Binary as well as text content is supported automatically.
Note: The codebase uses generators, so it requires node.js 4.x+ or io.js (or node 0.11.x+ with the --harmony-generators flag).
API
Authentication
Token-based authentication can be enabled for the APIs. To enable it, add at least one token in the config file
tokens:
- token1
- token2
To authenticate API calls use a bearer-token authentication header: Authentication: Bearer token1
curl -H "Authentication: Bearer token1" http://localhost:3060/stream/test
Producers
Create a new stream with metadata by initiating a POST
request to the server. Any metadata must be encoded in JSON in the X-Stream-Metadata
header
Request
POST /stream
X-Stream-Metadata: { ... arbitrary JSON metadata here ... }
... incoming data ...
Response
201 HTTP Created
X-Stream-Id: generated-stream-id
The response headers will be sent immediately once the stream is configured on the backend, and the producer can continue pumping data into the connection, closing the stream when all data is written. There is no body in the response.
Example
Here's a curl example for uploading the contents of a file called file.txt
into a stream:
curl -i -X POST -H x-stream-metadata:"{\"meta\": true}" http://localhost:3060/stream/ --data-binary @file.txt
CLI tool
Curl and other command line tools support non-buffered output, but wait for input to end before uploading content. In order to stream arbitrary input data to the server in real time, a CLI tool called stream
is included. You can use it like so:
for i in {1..5}; do echo $i; sleep 1; done | ./bin/stream http://localhost:3060 streamid
Usage:
stream server_domain streamid [--force]
Specifying a Stream ID
It's possible for a producer to specify a stream id to use instead of the server generating one. The id
is specified in the URL, similarly to a GET
request:
POST /stream/:id
X-Stream-Metadata: { ... arbitrary JSON metadata here ... }
... incoming data ...
If a stream with that id
does not yet exist, everything proceeds as normal, with a 201
HTTP response.
However, if that id
is already taken the server will return a 409 Conflict
error
409 Conflict
{
error: "The stream with ID XXXXX already exists. Specify force=true query param to override."
}
If the desired behavior is to override the existing stream, use the force=true
query parameter. The server will silently overwrite (or discard) the original stream.

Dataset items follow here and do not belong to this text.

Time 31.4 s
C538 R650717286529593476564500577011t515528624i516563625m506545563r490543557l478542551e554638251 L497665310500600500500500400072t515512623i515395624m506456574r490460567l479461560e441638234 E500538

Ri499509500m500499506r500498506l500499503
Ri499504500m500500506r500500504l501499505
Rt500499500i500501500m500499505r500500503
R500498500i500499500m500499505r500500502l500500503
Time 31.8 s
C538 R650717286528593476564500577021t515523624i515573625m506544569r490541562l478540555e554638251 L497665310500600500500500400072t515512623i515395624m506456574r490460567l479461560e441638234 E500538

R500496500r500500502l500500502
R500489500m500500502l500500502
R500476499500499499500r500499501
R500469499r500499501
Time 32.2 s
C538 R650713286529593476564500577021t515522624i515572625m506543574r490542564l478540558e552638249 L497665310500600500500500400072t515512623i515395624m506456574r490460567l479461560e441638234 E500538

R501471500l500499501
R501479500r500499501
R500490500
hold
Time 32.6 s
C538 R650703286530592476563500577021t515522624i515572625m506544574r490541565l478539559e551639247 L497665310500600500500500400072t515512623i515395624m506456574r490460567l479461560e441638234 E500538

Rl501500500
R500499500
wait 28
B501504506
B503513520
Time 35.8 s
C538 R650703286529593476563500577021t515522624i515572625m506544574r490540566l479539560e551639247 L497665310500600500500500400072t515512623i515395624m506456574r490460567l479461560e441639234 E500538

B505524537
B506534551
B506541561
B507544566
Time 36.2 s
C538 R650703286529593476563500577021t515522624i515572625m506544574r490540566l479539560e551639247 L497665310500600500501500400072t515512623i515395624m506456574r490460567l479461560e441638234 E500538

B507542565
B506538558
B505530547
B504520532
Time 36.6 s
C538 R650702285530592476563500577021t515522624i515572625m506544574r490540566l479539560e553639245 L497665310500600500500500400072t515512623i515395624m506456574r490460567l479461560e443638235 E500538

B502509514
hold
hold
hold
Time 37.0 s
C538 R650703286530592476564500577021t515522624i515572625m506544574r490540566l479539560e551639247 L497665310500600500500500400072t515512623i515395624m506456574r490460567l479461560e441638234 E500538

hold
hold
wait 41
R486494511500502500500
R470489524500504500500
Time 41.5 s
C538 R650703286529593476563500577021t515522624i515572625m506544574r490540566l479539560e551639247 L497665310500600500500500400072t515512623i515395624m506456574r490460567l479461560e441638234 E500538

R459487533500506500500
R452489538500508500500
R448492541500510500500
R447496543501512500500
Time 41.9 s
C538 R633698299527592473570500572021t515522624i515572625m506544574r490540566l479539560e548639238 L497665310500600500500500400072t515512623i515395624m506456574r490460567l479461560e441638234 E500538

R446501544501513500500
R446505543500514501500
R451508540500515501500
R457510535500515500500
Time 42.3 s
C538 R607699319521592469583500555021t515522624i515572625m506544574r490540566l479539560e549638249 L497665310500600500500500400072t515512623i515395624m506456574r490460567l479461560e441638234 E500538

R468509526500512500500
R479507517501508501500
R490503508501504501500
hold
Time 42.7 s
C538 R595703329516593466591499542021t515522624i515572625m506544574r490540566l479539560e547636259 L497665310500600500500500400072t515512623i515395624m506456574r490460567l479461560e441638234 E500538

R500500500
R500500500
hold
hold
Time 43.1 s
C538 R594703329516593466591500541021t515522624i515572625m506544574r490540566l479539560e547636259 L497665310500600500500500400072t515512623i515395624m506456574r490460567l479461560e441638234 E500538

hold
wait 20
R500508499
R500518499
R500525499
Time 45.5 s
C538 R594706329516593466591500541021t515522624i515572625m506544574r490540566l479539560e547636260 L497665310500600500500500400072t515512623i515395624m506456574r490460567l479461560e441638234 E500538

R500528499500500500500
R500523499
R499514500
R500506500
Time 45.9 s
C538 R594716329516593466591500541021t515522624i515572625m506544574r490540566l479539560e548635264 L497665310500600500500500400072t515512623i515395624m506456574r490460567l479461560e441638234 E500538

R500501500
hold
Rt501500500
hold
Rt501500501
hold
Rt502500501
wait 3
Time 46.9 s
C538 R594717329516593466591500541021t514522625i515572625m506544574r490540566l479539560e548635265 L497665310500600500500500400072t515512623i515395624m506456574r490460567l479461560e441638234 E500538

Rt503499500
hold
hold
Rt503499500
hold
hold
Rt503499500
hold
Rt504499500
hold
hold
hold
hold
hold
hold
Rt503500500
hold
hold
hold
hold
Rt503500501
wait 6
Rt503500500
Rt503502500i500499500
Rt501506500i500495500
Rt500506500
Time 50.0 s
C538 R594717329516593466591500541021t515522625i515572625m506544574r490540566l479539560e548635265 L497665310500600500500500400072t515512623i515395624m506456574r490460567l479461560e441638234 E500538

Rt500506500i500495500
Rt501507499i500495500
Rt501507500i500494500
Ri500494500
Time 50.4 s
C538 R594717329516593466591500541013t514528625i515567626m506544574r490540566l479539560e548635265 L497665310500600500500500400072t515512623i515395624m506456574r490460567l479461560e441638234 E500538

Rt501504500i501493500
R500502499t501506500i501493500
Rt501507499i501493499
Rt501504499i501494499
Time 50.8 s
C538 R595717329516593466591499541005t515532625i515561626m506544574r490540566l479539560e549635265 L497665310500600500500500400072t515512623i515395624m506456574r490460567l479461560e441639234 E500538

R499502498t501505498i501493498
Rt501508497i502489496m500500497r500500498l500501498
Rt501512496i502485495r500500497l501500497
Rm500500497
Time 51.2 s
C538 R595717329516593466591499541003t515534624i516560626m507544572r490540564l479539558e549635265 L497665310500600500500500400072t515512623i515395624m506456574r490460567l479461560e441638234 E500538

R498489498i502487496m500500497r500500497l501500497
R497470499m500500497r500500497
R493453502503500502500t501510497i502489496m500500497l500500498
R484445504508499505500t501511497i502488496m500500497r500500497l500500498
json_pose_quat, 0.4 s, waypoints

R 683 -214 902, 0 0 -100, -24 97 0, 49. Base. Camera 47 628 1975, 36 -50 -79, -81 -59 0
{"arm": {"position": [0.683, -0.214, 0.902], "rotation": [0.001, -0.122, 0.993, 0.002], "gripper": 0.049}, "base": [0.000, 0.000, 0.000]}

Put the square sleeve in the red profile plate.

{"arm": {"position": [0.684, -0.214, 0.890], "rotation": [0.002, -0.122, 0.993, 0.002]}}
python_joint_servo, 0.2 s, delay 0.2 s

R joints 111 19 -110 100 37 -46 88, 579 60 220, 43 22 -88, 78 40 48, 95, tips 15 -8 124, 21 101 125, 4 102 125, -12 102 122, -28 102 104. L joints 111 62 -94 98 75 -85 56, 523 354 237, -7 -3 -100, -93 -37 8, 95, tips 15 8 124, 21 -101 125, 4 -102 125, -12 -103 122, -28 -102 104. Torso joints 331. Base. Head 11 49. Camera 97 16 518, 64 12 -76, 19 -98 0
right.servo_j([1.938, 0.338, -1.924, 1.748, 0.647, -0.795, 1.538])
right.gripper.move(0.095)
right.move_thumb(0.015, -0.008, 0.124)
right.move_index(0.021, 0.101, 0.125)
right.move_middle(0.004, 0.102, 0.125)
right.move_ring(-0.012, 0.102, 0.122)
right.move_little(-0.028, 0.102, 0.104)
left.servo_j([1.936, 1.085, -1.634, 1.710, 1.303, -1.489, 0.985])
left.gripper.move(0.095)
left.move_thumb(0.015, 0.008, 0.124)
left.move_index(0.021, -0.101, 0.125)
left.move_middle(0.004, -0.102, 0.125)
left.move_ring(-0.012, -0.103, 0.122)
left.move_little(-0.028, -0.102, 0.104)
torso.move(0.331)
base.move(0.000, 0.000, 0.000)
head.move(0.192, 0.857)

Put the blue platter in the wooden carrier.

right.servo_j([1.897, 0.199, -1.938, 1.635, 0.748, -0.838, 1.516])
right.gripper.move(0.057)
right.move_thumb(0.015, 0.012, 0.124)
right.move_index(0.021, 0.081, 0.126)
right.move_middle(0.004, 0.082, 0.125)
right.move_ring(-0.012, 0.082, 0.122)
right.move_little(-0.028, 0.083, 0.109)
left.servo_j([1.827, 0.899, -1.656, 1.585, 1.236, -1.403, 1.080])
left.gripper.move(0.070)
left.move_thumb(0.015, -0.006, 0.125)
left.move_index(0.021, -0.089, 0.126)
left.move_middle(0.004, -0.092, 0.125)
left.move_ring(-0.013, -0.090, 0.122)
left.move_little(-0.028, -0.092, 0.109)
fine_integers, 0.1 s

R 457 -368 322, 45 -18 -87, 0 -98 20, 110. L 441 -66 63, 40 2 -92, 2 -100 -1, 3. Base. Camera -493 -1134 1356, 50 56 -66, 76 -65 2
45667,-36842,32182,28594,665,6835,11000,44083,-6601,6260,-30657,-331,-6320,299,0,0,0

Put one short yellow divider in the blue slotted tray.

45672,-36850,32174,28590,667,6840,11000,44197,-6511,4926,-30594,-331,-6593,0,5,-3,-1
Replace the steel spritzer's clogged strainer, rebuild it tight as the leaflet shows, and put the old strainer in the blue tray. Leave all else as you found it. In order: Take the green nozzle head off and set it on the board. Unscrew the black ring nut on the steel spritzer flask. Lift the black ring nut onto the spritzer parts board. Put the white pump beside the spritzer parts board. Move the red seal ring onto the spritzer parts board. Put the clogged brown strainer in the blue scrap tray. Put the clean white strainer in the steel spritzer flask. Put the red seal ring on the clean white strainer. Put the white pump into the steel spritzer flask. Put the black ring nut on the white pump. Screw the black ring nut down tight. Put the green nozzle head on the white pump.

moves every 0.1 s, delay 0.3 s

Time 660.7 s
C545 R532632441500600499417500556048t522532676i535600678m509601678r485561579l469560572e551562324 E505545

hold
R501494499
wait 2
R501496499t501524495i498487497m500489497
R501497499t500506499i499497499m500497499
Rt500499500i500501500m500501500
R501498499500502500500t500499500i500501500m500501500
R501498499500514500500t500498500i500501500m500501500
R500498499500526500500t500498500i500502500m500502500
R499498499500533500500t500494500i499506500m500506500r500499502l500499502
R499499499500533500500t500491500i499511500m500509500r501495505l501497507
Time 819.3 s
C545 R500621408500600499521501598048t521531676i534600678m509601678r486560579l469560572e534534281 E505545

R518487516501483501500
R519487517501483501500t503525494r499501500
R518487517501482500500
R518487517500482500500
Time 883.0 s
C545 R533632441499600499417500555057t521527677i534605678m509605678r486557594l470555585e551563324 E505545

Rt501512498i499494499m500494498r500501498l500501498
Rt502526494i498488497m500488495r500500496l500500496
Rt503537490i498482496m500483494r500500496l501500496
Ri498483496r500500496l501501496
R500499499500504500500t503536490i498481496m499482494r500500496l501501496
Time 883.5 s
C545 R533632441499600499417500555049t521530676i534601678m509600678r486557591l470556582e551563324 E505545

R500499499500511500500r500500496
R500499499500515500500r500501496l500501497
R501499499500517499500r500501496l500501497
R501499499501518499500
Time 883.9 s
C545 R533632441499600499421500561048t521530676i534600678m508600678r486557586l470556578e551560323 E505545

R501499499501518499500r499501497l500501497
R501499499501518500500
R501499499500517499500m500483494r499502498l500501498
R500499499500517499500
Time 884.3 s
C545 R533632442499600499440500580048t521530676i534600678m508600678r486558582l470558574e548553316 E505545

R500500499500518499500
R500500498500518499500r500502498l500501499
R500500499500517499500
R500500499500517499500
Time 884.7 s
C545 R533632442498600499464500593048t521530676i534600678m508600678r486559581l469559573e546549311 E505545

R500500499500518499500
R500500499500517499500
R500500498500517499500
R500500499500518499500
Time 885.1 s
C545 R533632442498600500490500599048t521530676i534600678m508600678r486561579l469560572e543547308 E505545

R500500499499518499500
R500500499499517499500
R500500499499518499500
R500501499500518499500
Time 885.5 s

POST /stream/:id?force=true
X-Stream-Metadata: { ... arbitrary JSON metadata here ... }
... incoming data ...
Consumers
Consumers that know a stream ID can make request to read it back out. If the full stream is stored on the server, the response will be send and the HTTP request closed. If the producer is still contributing data to the stream, anything already sent by the producer will be sent first, and the consumer stream will remain open and updated with new producer data as it comes in until the producer finishes.
Request
GET /stream/:id
... streamed data here ...
Response
If the server already has the full stream buffered, a content-length header will be sent (this is a TODO). Otherwise, since the size of the stream is not known, no content-length header will be present and sets Transfer-Encoding
header to chunked
.
The metadata will be returned as JSON in the `X-Stream-Metadata' header.
200 HTTP Ok
Content-Type: application/octet-stream
X-Stream-Metadata: { ... arbitrary JSON metadata here ... }
Conent-Length: XXXX
... streamed data here ...
In case the stream with the specified ID doesn't exist, a 404 response will be sent.
404 Not Found
{
error: "The stream with ID XXXXX does not exist"
}
Curl example:
curl --no-buffer http://localhost:3060/stream/:id
Only get current content
It's possible to only request the current content of the steam for active streams. This may be useful if the client is an AJAX call and cannot stream data or wait arbitrarily long for the stream to end. To do this, use the notail
URL parameter in the GET request:
curl http://localhost:3060/stream/:id?notail
All seeing eye
The streamer also comes with a helpful /spy
endpoint that multiplexes all active and new streams.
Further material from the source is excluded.